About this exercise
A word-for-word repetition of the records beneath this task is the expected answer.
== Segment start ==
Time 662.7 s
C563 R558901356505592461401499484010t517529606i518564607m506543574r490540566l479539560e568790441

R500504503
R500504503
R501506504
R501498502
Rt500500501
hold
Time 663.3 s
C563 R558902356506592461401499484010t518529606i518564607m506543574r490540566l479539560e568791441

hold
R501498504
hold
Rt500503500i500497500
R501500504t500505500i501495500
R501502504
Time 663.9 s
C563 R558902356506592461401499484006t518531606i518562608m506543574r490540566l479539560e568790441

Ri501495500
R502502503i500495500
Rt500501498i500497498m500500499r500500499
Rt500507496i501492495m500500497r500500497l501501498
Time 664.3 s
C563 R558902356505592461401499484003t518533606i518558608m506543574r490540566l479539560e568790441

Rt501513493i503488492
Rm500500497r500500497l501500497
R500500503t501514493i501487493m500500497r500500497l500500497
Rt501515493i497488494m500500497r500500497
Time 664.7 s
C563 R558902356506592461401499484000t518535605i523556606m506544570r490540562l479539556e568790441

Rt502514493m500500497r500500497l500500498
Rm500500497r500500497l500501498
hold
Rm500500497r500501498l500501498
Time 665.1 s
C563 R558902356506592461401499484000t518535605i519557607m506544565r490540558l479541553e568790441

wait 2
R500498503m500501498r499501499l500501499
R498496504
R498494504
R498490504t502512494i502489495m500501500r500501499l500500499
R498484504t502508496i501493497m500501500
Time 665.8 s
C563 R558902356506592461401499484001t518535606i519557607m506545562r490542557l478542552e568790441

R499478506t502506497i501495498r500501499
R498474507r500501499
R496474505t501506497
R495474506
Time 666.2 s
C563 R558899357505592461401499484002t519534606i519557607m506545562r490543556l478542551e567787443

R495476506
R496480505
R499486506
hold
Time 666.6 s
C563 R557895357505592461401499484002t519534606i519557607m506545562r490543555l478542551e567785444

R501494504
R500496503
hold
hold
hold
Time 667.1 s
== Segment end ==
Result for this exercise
Time 662.7 s
C563 R558901356505592461401499484010t517529606i518564607m506543574r490540566l479539560e568790441

R500504503
R500504503
R501506504
R501498502
Rt500500501
hold
Time 663.3 s
C563 R558902356506592461401499484010t518529606i518564607m506543574r490540566l479539560e568791441

hold
R501498504
hold
Rt500503500i500497500
R501500504t500505500i501495500
R501502504
Time 663.9 s
C563 R558902356506592461401499484006t518531606i518562608m506543574r490540566l479539560e568790441

Ri501495500
R502502503i500495500
Rt500501498i500497498m500500499r500500499
Rt500507496i501492495m500500497r500500497l501501498
Time 664.3 s
C563 R558902356505592461401499484003t518533606i518558608m506543574r490540566l479539560e568790441

Rt501513493i503488492
Rm500500497r500500497l501500497
R500500503t501514493i501487493m500500497r500500497l500500497
Rt501515493i497488494m500500497r500500497
Time 664.7 s
C563 R558902356506592461401499484000t518535605i523556606m506544570r490540562l479539556e568790441

Rt502514493m500500497r500500497l500500498
Rm500500497r500500497l500501498
hold
Rm500500497r500501498l500501498
Time 665.1 s
C563 R558902356506592461401499484000t518535605i519557607m506544565r490540558l479541553e568790441

wait 2
R500498503m500501498r499501499l500501499
R498496504
R498494504
R498490504t502512494i502489495m500501500r500501499l500500499
R498484504t502508496i501493497m500501500
Time 665.8 s
C563 R558902356506592461401499484001t518535606i519557607m506545562r490542557l478542552e568790441

R499478506t502506497i501495498r500501499
R498474507r500501499
R496474505t501506497
R495474506
Time 666.2 s
C563 R558899357505592461401499484002t519534606i519557607m506545562r490543556l478542551e567787443

R495476506
R496480505
R499486506
hold
Time 666.6 s
C563 R557895357505592461401499484002t519534606i519557607m506545562r490543555l478542551e567785444

R501494504
R500496503
hold
hold
hold
Time 667.1 s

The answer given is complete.